Baltimore County’s Health Care Review Committee on Dec. 15 approved the county executive’s recommendation to extend benefits to legally married county employees in same-sex relationships, although Maryland does not issue marriage licenses to same-sex couples.
The approval comes two weeks after an arbitrator ruled that two Baltimore County Police officers were eligible for spousal benefits, including adding their spouses to health care coverage and spousal bereavement leave. The new policy will take effect starting on Jan. 1, 2012.
As part of the earlier decision, issued as part of binding arbitration in response to a lawsuit filed by LGBT civil rights organization Lambda Legal and the county police union, arbitrator Lois Hochhauser found that denying spousal benefits to police officers legally married in other states was discriminatory and in conflict with the county’s agreement to give benefits to spouses legally recognized under Maryland law.

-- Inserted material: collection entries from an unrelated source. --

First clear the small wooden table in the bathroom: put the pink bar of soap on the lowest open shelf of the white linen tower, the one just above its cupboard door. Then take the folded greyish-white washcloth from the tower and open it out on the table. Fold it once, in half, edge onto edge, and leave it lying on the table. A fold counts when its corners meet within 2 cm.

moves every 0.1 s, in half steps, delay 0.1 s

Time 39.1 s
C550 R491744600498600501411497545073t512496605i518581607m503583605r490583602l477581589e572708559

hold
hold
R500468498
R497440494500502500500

Guided by a legal opinion issued in February 2010 by Maryland Attorney General Doug Gansler (D) and a policy adopted by state executive agencies under Gov. Martin O’Malley (D) recognizing the validity of out-of-state same-sex marriages, Hochhauser found that Officers Margaret Selby and Juanika Ballard were entitled to spousal benefits. Selby was married to her spouse in Massachusetts and Ballard was married to her spouse in Connecticut.
Baltimore County Executive Kevin Kamenetz (D) praised the committee’s decision to issue health care benefits in a press release.
”I am pleased that the Health Care Review Committee acted on my recommendation this week,” Kamenetz said. ”Extending these benefits to couples legally married in other states is the right thing to do.”
”Sometimes, getting a fair deal for a couple of people opens the door to justice for many more,” Susan Sommer, Lambda Legal’s director of constitutional litigation, said in a prepared statement. ”We applaud Baltimore County for this important step forward in providing critical benefits for the families of its employees.”
Regarding Kamenetz’s initial press release only addressing health care benefits, Sommer said she was interested to see what they determined regarding other spousal benefits. Not offering such benefits to same-sex couples could open the county to future lawsuits or binding arbitration from other married same-sex couples.
”The thing that people are generally more focused on is health care, because it places more of a financial burden on families,” Sommer told Metro Weekly. ”Hopefully, you won’t have to use bereavement leave, but when you need it, you need it. The important thing is we don’t want our families disrespected.”
Ellen Kobler, a spokeswoman for the county, later clarified that the decision to grant health care benefits also applies to extended benefits such as family and bereavement leave, which Ballard had been denied when her father-in-law died.